To @lr0, was this article text generated / polished / translated by an LLM? If so you might consider adjusting how much control it has over the final output. I looked through some older blog posts (for example https://lr0.org/blog/p/gpt/ and https://lr0.org/blog/p/linux_new_users/) and they felt far more human.
the Kashida section was contributed to this post from a talk in Arabic of Nawal Hadeed, which she translated and added to the post herself. Although I'm unsure of LLM usage in the translation process, looking at the original Arabic I felt some change in tone while editing the post. I could have either declined the translation and never have this documented, procrastinate in translating it myself (which has been ongoing for a while), or publish as it is. I found the last least damaging.
I don't find the occasional hint of LLMisms too worrisome if the whole of the submission holds together, which it does here.
Great article that I'll throw at anyone who believes they know better about this stuff.
Once had to deal with text editor devs who believed they could implement support for all of this themselves without using any existing libraries (they could not)
Such a fun read, and such great writing too. Many memorable lines.
One of my favorites:
Print and the Arabic script met badly, and that meeting set the pattern for almost everything since: when the machine cannot do the script, simplify the script, ship it, and call it progress.
It's true, too! Text is very much shaped by the tools used to write it and always has been, and I love that for some reason.
This is very lovely. I remember the first time I fed a string with a negative width to my employer's simple in-house typesetting system. It ended up exactly as over-printed as you'd think.

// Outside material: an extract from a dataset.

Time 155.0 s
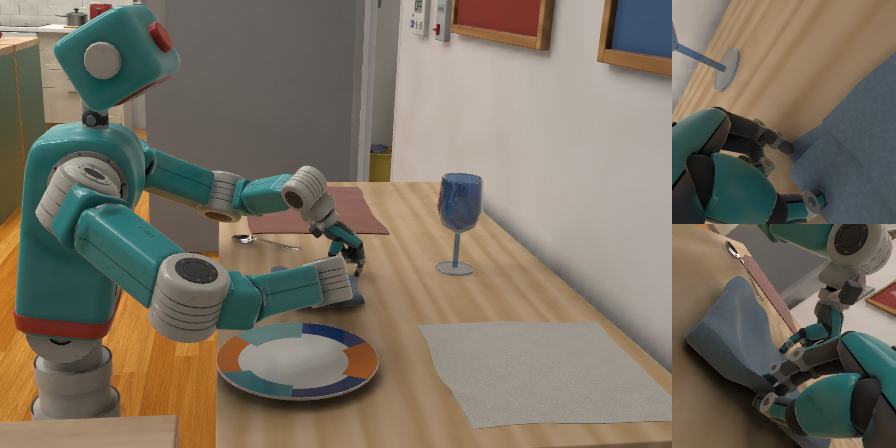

For a counterpoint to this, Andrea Stanton's Broken is Word (chapter 10 of Your Computer Is on Fire) covers the history of how (badly) consumer word processors handle representing Arabic.
Ah, IE’s text-justify property. Interesting things in that era. There was also text-justify: newspaper, which was decades later claimed by some to be Knuth-Plass or similar, but which I don’t believe was; and https://mediumwell.com/wp-content/uploads/2016/02/newsprint-justify-example.gif shows what it claims to be text-justify: newspaper matching what these days is specified as text-justify: inter-character.
IE really did have a lot of nifty things quite early on, which other browsers then allowed to languished in the “too hard” basket, and which either never came back, or took fifteen or thirty years to return. Firefox got text-justify: inter-character in 2017. Chromium finally implemented that stuff a few months ago. Safari still hasn’t.
For greater clarity, that was IE Macintosh Edition, right? IE Windows never got anything like that.
I can’t say. I had lost access to IE 5.5 and 6 by the time I learned about these maybe a decade ago and wanted to investigate. And documentation, never excellent, was basically nonexistent by then.